Before I can ask him, he lunges forward and makes a grab for my throat. “You’re a fool,” he says, just as I manage to dive out of his way. He catches the crook of my shoulder instead, and digs his fingers in deep, pinning me in place.

I hold myself absolutely still and swallow thickly. “Care to tell me why?” The ease with which I manage this is at odds with the thrumming of my heart, and he must know.

“They all die,” he tells me.

My breath stutters. “Jannik?”

But he doesn’t hear me. “It’s always the same, Felicita. Every time. I don’t know why you keep doing this, it just hurts him. And it hurts you.”

I relax in his grip. I do not think we are in this Now, but another. “And what is it I’ve done this time?” I whisper back.

“You’ll lose it, when we need you most.” He pinches harder, his thumb sliding up into the hollow of my throat and half-throttling me. “Don’t do this to yourself. I know you think you want children–”

Children. Oh sweet Gris, he’s talking about children. I wrench out of his grasp and crawl backward, away from him. “Shut up!”

He doesn’t listen. He keeps talking, telling me a future I don’t want to hear, of the deaths of children I have not yet borne. All I can do is escape, run away from his words. The door slams behind me, cutting off Harun’s ceaseless jabbering.

“And?” Isidro is standing in the shadows, pinched up tight around himself like he’s trying to make himself thinner, and his face is creased with pain. Jannik is holding him by one arm, just above the elbow. I’m not sure if it’s meant to be support or to hold him back. Isidro uncrosses his tightly folded arms. “What?”

“I–” I glance back at the solid blackwood door, then take a deep breath. “Don’t go in there. Not yet.”

“He’s going to live?”

I nod. Isidro needs to be distracted.
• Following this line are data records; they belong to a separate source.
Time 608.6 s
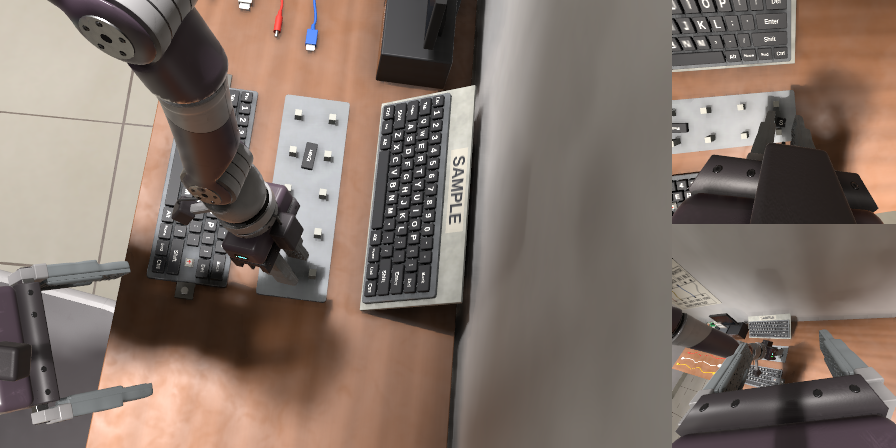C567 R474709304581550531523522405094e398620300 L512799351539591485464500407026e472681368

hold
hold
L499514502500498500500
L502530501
I hate looking at him, but I can’t help the little spark of pity I feel when I see how the mark of the scriv has spread across his face like drops of blood. “Bring him some water, he’ll need plenty of it. And blankets. Seven-fold Visions can bring on fevers.” That’s not saying everything. I’ve never seen the aftermath of a seven-fold myself, but I have read enough accounts. They are part of our history, after all. My own line, while not noted for Saints, has had its share of precognisants. We’ve lost people.